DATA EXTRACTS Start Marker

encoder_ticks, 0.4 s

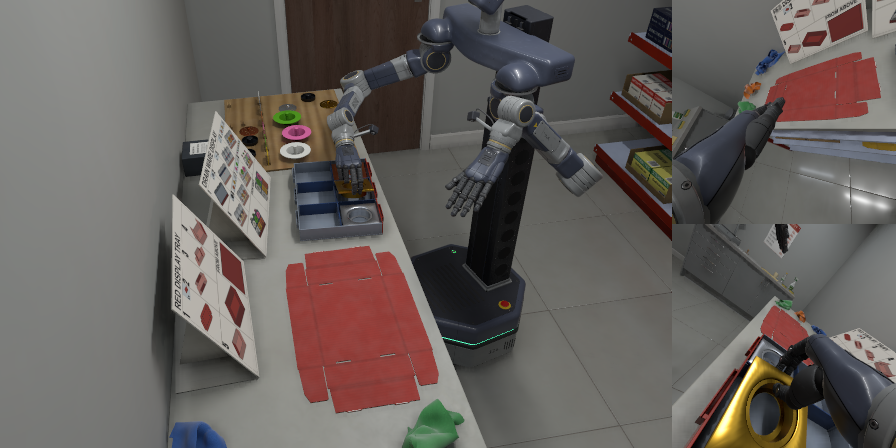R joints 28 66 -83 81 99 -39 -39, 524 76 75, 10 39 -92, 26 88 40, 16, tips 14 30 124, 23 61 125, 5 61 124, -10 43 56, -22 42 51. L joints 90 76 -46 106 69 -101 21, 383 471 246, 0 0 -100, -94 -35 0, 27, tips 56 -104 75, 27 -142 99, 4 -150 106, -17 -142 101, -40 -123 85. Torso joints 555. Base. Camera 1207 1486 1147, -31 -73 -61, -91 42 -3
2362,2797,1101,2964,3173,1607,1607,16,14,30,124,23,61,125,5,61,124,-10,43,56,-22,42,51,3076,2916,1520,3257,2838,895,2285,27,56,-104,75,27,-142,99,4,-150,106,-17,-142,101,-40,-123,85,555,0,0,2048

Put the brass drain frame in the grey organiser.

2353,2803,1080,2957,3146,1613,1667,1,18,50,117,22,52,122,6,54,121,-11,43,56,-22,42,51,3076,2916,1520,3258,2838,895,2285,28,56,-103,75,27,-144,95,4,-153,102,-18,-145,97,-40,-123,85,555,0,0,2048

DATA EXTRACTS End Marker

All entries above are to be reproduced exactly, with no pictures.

encoder_ticks, 0.4 s

R joints 28 66 -83 81 99 -39 -39, 524 76 75, 10 39 -92, 26 88 40, 16, tips 14 30 124, 23 61 125, 5 61 124, -10 43 56, -22 42 51. L joints 90 76 -46 106 69 -101 21, 383 471 246, 0 0 -100, -94 -35 0, 27, tips 56 -104 75, 27 -142 99, 4 -150 106, -17 -142 101, -40 -123 85. Torso joints 555. Base. Camera 1207 1486 1147, -31 -73 -61, -91 42 -3
2362,2797,1101,2964,3173,1607,1607,16,14,30,124,23,61,125,5,61,124,-10,43,56,-22,42,51,3076,2916,1520,3257,2838,895,2285,27,56,-104,75,27,-142,99,4,-150,106,-17,-142,101,-40,-123,85,555,0,0,2048

Put the brass drain frame in the grey organiser.

2353,2803,1080,2957,3146,1613,1667,1,18,50,117,22,52,122,6,54,121,-11,43,56,-22,42,51,3076,2916,1520,3258,2838,895,2285,28,56,-103,75,27,-144,95,4,-153,102,-18,-145,97,-40,-123,85,555,0,0,2048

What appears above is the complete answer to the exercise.